Europe & UK

October 31, 2018

European Commission to conduct in-depth investigation to assess Tata Steel-ThyssenKrupp merger


The European Commission on October 30 issued a Press Release with regard to conducting an in-depth investigation to assess the proposed creation of a joint venture by Tata Steel and ThyssenKrupp, under the EU Merger Regulation as the Commission is concerned that at this stage the merger may reduce competition in the supply of various high-end steels.

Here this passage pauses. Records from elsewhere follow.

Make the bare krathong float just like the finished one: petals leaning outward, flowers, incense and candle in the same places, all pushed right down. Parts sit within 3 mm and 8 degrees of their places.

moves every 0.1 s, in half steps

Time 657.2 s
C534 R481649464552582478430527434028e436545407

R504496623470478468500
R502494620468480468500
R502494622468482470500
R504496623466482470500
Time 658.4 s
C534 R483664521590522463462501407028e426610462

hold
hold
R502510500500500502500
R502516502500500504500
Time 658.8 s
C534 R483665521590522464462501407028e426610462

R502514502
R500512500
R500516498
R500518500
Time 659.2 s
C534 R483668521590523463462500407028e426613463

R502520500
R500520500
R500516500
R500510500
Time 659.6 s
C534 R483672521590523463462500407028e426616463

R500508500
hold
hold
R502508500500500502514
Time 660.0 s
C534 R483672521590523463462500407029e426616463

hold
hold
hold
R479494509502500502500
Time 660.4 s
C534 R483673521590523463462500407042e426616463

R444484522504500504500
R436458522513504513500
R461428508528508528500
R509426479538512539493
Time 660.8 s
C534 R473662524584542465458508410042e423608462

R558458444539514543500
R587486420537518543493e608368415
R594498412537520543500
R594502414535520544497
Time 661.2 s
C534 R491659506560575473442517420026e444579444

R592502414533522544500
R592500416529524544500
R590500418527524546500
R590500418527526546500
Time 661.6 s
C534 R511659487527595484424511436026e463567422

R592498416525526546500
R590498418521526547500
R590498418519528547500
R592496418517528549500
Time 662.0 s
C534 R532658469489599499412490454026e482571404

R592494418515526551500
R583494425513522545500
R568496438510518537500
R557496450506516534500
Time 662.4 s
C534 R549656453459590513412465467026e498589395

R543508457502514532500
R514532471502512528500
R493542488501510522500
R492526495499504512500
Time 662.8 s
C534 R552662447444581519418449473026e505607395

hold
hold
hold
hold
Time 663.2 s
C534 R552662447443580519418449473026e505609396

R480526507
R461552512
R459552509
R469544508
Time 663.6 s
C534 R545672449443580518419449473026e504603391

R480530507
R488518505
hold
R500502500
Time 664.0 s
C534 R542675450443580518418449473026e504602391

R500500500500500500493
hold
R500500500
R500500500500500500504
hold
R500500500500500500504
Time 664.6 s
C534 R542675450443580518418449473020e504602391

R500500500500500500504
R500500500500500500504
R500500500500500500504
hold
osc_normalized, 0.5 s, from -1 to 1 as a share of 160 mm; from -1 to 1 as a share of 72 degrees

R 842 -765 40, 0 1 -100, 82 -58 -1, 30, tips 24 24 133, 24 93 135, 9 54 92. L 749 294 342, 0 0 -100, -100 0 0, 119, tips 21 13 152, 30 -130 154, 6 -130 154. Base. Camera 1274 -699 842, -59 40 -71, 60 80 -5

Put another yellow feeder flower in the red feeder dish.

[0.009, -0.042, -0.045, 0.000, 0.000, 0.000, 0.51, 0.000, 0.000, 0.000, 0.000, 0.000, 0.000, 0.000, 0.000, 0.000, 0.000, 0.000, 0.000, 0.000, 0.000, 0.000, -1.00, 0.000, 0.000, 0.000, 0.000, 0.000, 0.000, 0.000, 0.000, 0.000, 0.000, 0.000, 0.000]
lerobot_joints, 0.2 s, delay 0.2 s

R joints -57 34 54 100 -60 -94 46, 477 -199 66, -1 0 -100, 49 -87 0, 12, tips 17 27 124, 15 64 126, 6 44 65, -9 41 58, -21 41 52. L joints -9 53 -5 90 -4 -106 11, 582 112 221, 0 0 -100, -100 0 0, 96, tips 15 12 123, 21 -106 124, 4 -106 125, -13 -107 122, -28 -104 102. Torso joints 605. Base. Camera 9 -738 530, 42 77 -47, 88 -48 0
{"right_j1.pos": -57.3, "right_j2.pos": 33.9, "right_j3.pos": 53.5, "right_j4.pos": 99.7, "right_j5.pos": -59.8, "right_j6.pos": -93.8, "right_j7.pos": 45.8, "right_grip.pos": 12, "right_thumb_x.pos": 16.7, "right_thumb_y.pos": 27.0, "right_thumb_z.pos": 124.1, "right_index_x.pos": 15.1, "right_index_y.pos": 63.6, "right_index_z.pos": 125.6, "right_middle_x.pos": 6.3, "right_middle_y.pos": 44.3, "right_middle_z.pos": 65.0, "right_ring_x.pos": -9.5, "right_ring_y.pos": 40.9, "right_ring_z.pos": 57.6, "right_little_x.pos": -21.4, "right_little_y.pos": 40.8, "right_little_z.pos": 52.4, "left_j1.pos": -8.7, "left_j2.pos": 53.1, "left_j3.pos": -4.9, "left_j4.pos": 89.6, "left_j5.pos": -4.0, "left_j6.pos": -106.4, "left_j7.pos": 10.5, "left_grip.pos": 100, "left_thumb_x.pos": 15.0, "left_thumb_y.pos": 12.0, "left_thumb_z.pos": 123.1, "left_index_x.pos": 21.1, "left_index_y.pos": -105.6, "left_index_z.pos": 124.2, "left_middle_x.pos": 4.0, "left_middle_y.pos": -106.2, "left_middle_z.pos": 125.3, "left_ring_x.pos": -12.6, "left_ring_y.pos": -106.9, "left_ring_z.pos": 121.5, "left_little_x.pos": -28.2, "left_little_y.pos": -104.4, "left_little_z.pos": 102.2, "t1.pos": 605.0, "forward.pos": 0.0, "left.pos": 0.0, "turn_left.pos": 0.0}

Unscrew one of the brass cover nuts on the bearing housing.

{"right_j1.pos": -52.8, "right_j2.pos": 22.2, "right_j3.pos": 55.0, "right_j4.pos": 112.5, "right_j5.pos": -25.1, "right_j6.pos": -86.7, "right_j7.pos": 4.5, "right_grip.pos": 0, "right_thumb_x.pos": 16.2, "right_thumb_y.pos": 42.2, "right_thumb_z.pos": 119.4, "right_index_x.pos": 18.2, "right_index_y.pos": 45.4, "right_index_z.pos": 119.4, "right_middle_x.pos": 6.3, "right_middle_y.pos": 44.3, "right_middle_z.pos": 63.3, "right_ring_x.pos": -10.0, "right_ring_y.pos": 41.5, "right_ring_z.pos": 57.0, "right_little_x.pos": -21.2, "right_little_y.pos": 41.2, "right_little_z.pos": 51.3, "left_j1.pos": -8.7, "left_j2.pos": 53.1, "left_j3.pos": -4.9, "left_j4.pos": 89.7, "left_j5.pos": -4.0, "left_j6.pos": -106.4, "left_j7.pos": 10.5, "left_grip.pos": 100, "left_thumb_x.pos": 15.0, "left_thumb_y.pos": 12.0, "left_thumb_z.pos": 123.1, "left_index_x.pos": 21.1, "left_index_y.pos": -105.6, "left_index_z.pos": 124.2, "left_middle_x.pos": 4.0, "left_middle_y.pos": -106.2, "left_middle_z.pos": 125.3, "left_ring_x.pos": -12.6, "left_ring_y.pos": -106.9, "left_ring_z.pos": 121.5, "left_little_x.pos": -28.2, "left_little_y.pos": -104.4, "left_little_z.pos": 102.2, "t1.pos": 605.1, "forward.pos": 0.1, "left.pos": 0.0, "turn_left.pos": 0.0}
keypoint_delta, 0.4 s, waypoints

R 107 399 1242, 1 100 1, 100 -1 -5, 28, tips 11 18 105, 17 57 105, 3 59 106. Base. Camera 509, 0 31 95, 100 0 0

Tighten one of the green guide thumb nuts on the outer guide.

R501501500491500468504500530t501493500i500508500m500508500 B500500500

In this regard, European Commissioner for Competition Margrethe Vestager, said: “Steel is a crucial input for many of the goods we use in our everyday life, and competitive steel prices are vital for the European economy. Industries dependent on steel employ over 30 million people in Europe and we must be able to compete in global markets. This is why we will carefully investigate the impact of the planned combination of Tata Steel's and ThyssenKrupp's steel businesses on effective competition in the steel markets.”

The release stated, Tata Steel and ThyssenKrupp are major integrated producers of flat carbon steel and electrical steel, with significant production facilities in the European Economic Area (EEA), in particular in Germany, the Netherlands, and the UK. Notably, with the transaction, Tata Steel and ThyssenKrupp would combine their European carbon steel and electrical steel businesses in a joint venture.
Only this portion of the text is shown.